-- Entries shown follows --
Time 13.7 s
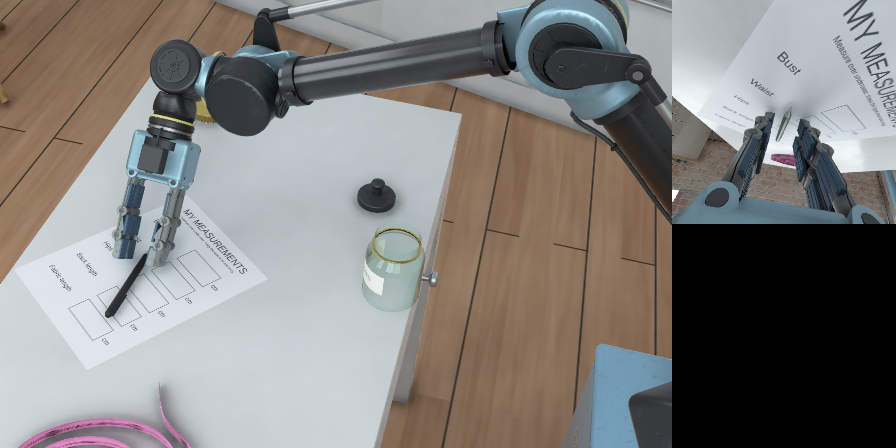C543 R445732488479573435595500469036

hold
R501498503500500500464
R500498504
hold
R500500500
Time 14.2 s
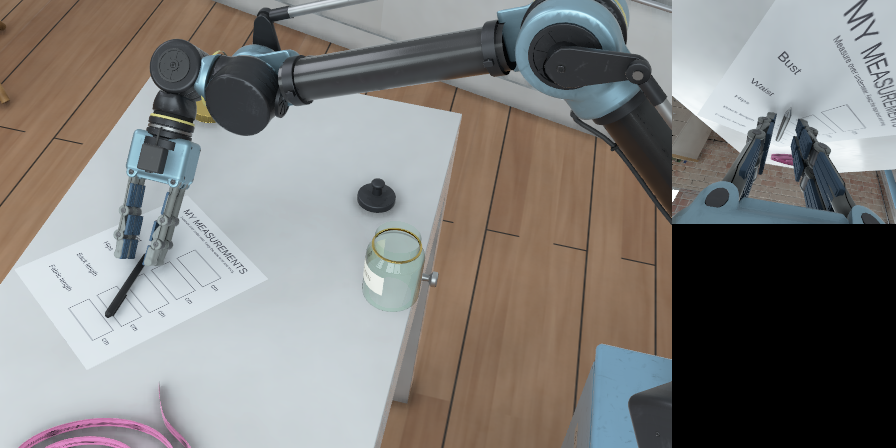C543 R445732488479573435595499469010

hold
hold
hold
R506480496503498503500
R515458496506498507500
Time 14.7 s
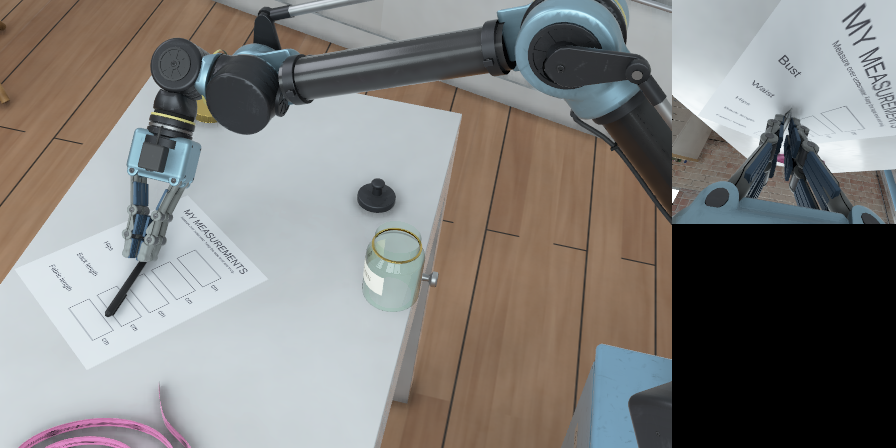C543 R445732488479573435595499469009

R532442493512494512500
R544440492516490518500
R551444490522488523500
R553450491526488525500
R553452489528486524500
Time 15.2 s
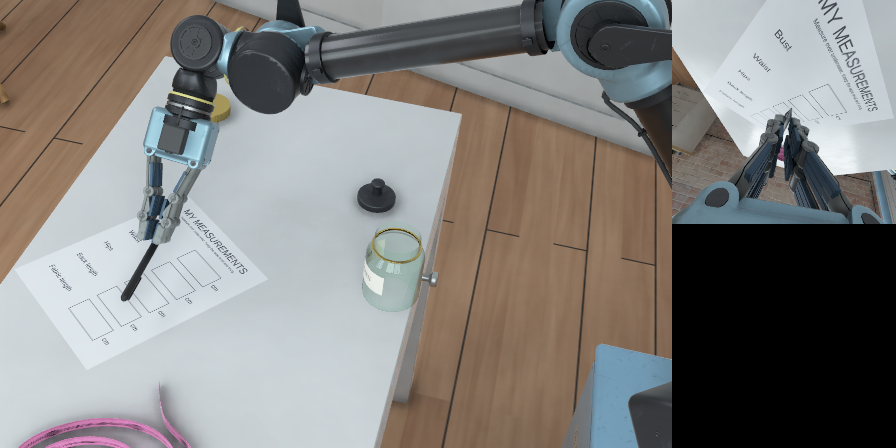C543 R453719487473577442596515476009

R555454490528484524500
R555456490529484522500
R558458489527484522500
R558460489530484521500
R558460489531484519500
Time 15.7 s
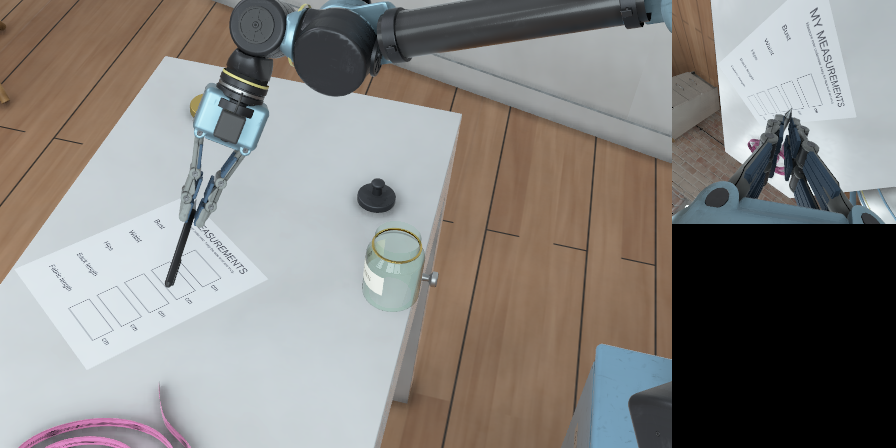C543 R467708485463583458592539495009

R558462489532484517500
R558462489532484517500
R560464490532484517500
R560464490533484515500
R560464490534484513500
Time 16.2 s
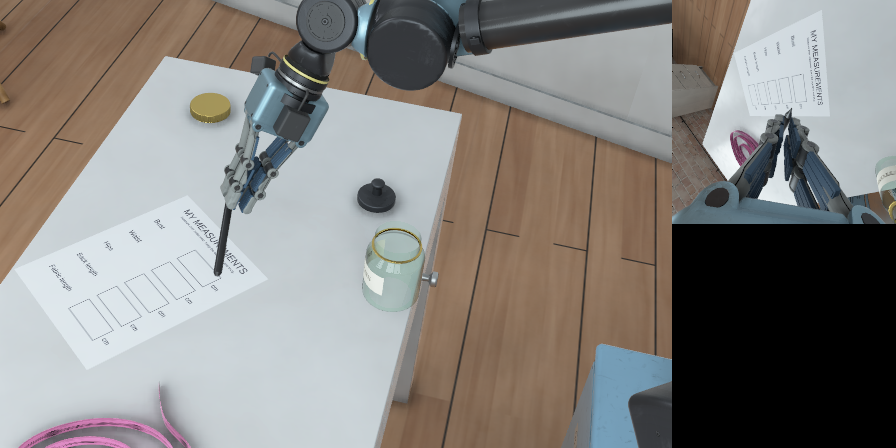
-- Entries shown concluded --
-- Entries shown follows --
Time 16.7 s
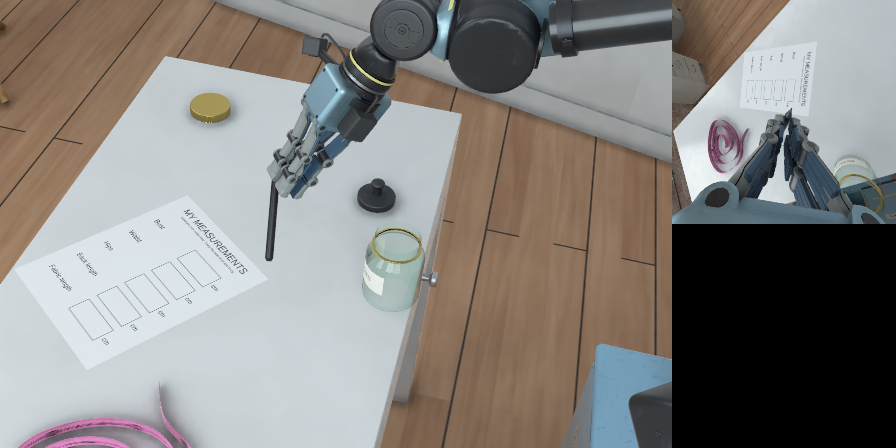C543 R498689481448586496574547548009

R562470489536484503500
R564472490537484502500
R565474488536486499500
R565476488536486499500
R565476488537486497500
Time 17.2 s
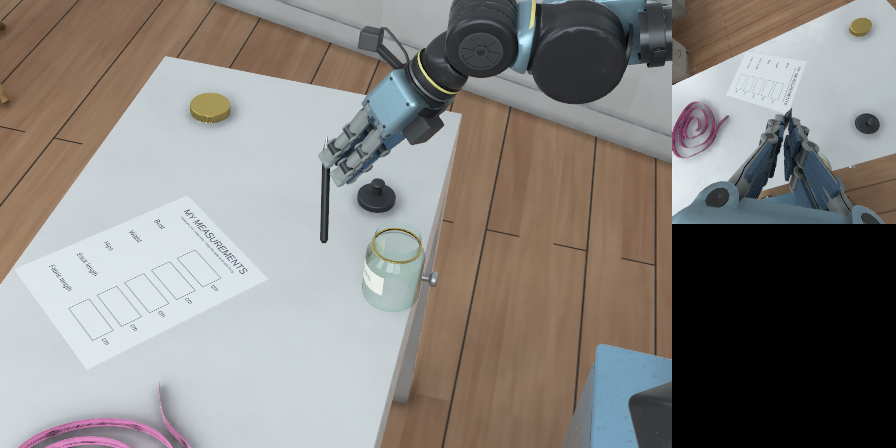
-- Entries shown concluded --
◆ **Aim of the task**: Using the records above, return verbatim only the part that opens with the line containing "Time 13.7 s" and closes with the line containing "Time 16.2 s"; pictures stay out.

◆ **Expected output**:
Time 13.7 s
C543 R445732488479573435595500469036

hold
R501498503500500500464
R500498504
hold
R500500500
Time 14.2 s
C543 R445732488479573435595499469010

hold
hold
hold
R506480496503498503500
R515458496506498507500
Time 14.7 s
C543 R445732488479573435595499469009

R532442493512494512500
R544440492516490518500
R551444490522488523500
R553450491526488525500
R553452489528486524500
Time 15.2 s
C543 R453719487473577442596515476009

R555454490528484524500
R555456490529484522500
R558458489527484522500
R558460489530484521500
R558460489531484519500
Time 15.7 s
C543 R467708485463583458592539495009

R558462489532484517500
R558462489532484517500
R560464490532484517500
R560464490533484515500
R560464490534484513500
Time 16.2 s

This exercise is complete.